April 15, 2004

Lessons

A brief re-cap of yesterday in which your most humble blogger imparts several, non-connected bits of wisdom for your improvement. Pencils ready?


“Bananas,” The Senator says, “plug me up.” I pass this along as a caution.

Leaf blowers are not the child’s tool they appear to be. Do not use them on a windy day. Unless, of course, your aim was to make a bigger mess than you started with originally. Also, leaf blowers are perverts. Several attempts were made by this twisted machine to remove my shorts.

If your two year old says, “Thank you, Mama,” when you tell him to go sit in the time-out chair, the chair has ceased to be a deterrent to bad behavior.

Gopher holes are an endless source of fascination to youngsters. Gopher holes with rusty gopher traps have an even greater attraction. If you have difficulty getting your child to come inside for dinner, put a rusty gopher trap in the middle of your kitchen table.

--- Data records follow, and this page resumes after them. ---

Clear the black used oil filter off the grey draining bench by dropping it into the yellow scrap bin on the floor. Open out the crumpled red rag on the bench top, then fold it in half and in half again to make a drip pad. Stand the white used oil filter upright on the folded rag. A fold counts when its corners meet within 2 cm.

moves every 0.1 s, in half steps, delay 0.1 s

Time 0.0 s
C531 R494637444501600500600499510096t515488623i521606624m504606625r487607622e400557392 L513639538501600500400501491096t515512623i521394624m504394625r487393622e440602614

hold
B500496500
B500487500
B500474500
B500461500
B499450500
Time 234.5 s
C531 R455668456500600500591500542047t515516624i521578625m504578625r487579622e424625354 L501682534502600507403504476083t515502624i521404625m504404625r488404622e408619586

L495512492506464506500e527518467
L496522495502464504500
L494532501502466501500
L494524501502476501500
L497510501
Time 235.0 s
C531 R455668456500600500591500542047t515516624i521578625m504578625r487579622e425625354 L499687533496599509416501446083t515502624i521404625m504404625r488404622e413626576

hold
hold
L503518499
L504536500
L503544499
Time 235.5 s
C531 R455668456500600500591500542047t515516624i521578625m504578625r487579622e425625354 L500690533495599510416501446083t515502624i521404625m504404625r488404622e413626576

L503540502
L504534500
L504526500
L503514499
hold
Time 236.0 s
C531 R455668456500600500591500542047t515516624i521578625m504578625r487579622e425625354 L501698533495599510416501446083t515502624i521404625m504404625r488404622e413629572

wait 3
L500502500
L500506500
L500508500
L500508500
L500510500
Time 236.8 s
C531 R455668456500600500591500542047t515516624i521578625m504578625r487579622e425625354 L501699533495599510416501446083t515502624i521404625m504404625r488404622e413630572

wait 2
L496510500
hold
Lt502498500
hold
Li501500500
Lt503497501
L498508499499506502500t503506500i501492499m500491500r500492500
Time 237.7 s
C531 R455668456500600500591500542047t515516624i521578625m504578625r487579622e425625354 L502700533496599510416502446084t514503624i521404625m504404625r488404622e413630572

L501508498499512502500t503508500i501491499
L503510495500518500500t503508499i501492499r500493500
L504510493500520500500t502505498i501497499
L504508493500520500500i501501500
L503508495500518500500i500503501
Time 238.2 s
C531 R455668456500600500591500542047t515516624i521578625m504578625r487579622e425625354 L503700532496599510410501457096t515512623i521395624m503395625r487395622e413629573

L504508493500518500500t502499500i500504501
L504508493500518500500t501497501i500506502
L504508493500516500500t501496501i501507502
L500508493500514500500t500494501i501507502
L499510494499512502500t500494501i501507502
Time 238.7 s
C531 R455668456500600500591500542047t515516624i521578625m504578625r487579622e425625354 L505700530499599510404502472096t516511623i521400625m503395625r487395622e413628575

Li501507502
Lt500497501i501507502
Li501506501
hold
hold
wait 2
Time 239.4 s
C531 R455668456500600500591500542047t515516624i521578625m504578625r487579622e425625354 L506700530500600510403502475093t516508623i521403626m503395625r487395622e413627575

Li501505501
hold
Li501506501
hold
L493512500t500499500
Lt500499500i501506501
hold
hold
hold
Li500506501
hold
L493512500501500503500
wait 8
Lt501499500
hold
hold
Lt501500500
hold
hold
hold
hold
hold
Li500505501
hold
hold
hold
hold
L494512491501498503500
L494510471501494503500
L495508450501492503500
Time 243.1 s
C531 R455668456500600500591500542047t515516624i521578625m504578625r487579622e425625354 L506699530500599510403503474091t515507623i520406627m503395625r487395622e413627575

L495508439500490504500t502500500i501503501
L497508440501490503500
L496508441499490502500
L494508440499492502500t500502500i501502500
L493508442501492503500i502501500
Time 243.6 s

In a classroom full of parents and toddlers, you will be the only person not laughing when your child sits down in the middle of the floor and announces, “I have to toot, Mama. I have to go poo-poo.”

As dogs age, they, too, find a need for Depends undergarments.

I have several other pearls to share, but I feel obligated to make The VP aware of them before I further publically embarrass our family. One might argue such a consideration never stopped me before, but I try to make the token effort now and again.

Have a pleasant afternoon. I'm off to bake a birthday cake for The Governor. I'd invite you all over tomorrow for a little celebration, but I'm letting The Senator crack the eggs. Ever had crunchy birthday cake before?

P.S. Margaret, have an awesome trip to Ireland with your Mom! Buy her a pint or two for me. I'll pay you back. Honest.